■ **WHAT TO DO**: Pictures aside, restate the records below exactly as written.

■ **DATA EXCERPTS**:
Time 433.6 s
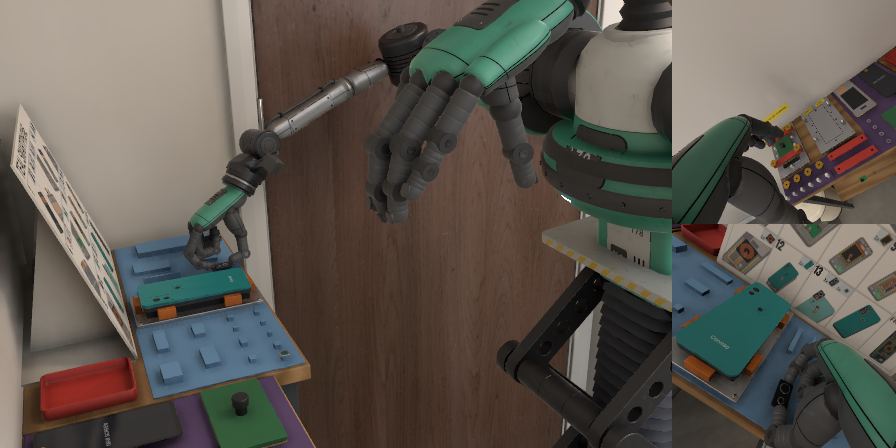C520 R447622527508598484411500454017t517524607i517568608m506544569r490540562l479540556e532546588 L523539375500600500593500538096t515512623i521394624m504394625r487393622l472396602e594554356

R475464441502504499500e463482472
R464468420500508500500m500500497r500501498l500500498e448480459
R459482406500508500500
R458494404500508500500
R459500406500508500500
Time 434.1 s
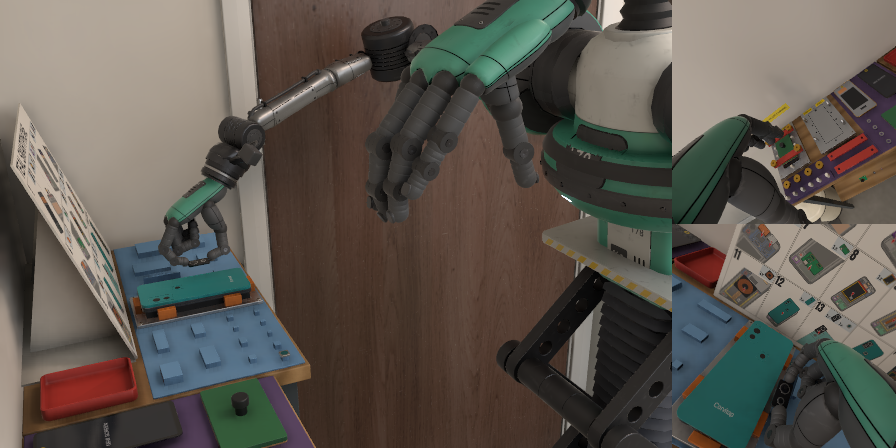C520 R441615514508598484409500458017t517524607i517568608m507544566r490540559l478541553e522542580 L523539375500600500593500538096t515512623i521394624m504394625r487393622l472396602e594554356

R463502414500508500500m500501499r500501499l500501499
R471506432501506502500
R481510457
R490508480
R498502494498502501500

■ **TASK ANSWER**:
Time 433.6 s
C520 R447622527508598484411500454017t517524607i517568608m506544569r490540562l479540556e532546588 L523539375500600500593500538096t515512623i521394624m504394625r487393622l472396602e594554356

R475464441502504499500e463482472
R464468420500508500500m500500497r500501498l500500498e448480459
R459482406500508500500
R458494404500508500500
R459500406500508500500
Time 434.1 s
C520 R441615514508598484409500458017t517524607i517568608m507544566r490540559l478541553e522542580 L523539375500600500593500538096t515512623i521394624m504394625r487393622l472396602e594554356

R463502414500508500500m500501499r500501499l500501499
R471506432501506502500
R481510457
R490508480
R498502494498502501500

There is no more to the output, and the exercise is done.